If Hansen had a well, Jug couldn’t see it so he walked—slow and gingerly—over to the Muddy Branch. This time of year there was enough water in it to have a discernible flow. Jug made his way a little upstream from Hansen’s outhouse before he got down on hands and knees and pushed his face under until his nose touched bottom. The water felt good. Almost good enough to wake him up the rest of the way. While his head was partway underwater anyhow he took advantage of the opportunity and sucked some in, swallowing a couple quarts or so, it felt like.
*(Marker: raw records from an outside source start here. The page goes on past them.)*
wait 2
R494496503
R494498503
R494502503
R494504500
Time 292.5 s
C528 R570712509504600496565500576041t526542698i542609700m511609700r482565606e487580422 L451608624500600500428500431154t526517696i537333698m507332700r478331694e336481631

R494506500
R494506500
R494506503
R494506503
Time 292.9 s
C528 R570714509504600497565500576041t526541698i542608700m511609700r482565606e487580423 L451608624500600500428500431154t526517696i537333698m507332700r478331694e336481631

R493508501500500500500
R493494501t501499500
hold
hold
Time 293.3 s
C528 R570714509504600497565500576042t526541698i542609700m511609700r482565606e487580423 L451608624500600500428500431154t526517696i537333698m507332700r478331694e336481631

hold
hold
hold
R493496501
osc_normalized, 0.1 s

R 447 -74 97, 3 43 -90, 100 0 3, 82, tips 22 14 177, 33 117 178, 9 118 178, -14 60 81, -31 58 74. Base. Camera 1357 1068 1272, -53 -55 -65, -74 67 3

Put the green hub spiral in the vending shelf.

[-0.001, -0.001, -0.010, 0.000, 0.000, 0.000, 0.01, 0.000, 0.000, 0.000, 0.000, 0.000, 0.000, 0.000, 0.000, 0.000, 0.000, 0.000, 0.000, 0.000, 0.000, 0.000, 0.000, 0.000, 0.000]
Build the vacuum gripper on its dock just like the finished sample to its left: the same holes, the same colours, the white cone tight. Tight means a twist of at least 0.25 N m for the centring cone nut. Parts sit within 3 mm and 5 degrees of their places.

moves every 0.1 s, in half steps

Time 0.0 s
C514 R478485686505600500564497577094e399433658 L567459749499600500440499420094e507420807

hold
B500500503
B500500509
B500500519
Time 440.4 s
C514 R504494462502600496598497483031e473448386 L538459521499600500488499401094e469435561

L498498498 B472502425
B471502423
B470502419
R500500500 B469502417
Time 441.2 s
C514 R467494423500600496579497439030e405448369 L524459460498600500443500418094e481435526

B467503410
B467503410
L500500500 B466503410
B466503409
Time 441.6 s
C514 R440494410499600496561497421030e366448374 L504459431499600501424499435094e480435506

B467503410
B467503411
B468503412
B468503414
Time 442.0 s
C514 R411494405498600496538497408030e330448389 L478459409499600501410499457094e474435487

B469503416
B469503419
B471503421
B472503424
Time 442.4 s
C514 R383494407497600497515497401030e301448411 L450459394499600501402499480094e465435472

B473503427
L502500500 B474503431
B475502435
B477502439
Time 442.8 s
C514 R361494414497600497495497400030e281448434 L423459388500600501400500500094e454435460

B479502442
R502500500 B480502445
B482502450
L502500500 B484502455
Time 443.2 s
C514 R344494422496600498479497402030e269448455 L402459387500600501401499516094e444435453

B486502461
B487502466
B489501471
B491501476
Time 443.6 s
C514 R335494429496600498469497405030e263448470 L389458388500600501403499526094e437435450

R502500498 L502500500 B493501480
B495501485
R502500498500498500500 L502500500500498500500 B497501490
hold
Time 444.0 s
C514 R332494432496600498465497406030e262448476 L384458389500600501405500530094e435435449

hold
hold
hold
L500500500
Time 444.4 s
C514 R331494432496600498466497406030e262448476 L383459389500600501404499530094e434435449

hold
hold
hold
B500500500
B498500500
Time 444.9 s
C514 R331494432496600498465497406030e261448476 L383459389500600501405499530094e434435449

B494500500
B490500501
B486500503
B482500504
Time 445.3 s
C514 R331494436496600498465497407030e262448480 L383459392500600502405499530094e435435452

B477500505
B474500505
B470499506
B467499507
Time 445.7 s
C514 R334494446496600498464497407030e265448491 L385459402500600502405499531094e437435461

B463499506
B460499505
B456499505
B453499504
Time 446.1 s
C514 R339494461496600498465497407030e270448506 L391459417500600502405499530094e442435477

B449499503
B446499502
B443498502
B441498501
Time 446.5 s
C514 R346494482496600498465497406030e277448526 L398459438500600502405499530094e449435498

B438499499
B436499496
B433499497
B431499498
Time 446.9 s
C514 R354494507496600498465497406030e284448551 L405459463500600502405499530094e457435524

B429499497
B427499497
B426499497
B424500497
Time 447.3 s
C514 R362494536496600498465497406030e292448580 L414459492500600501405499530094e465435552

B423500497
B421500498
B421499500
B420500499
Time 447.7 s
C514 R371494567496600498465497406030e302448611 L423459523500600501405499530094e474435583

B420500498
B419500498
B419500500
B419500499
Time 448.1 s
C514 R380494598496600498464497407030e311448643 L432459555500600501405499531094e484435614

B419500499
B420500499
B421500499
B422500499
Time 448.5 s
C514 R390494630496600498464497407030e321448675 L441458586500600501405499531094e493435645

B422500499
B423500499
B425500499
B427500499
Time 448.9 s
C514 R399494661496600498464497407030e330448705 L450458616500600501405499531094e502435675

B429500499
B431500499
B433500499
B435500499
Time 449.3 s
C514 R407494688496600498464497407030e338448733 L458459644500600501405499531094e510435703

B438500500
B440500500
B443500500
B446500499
The water felt heavy in his otherwise empty belly, but at least it took some of the taste of old whiskey and new puke out of his mouth.

Jug straightened up and shook his head like a dog just coming out of a pond. That was a mistake. It made his head start pounding. He wiped his face with both hands then stood—on the first attempt this time—and squinted toward the sky. It was the middle of the morning. Unless it was the middle of the afternoon. He had to think for a few seconds to remember how Hansen’s place was situated, then decided it was midmorning.

Of course, he wasn’t for sure just what day this was, seeing as how he’d gone and lost track of time since he left the Siding. Didn’t matter anyway. There wasn’t anyplace he had to be right now nor any particular time to get there.

Jug was his own man. Free as a bird in the air. Free as . . . why the hell didn’t that thought make him feel any better?

No matter.

He walked—very careful not to stagger or stumble lest someone think he was a drunk—over to Hansen’s to see about having himself an eye-opener.